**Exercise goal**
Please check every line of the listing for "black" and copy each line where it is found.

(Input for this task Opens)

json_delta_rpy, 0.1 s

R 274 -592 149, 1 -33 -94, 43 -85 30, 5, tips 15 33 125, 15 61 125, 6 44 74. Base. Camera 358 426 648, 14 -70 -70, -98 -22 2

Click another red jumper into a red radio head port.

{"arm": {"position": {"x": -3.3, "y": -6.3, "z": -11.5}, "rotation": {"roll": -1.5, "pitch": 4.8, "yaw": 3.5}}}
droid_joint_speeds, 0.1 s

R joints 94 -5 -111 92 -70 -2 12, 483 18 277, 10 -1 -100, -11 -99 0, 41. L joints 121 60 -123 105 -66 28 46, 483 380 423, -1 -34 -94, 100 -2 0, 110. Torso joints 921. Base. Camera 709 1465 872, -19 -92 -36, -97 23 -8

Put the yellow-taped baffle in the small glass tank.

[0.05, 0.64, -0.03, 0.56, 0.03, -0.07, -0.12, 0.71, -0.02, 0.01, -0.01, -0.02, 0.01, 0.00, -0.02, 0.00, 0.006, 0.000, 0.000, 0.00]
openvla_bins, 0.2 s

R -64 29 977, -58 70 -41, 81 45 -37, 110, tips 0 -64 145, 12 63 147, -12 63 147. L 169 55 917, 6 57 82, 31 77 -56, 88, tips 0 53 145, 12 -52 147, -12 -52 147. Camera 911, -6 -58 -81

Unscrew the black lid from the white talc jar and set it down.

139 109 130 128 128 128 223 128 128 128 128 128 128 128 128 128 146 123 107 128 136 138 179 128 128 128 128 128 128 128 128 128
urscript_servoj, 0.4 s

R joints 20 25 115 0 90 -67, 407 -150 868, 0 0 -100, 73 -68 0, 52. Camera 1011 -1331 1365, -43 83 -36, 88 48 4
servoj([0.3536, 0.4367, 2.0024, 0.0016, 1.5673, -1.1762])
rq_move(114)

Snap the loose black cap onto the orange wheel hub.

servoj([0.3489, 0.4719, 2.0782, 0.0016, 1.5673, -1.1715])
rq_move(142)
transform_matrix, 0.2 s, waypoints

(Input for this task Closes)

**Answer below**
Unscrew the black lid from the white talc jar and set it down.
Snap the loose black cap onto the orange wheel hub.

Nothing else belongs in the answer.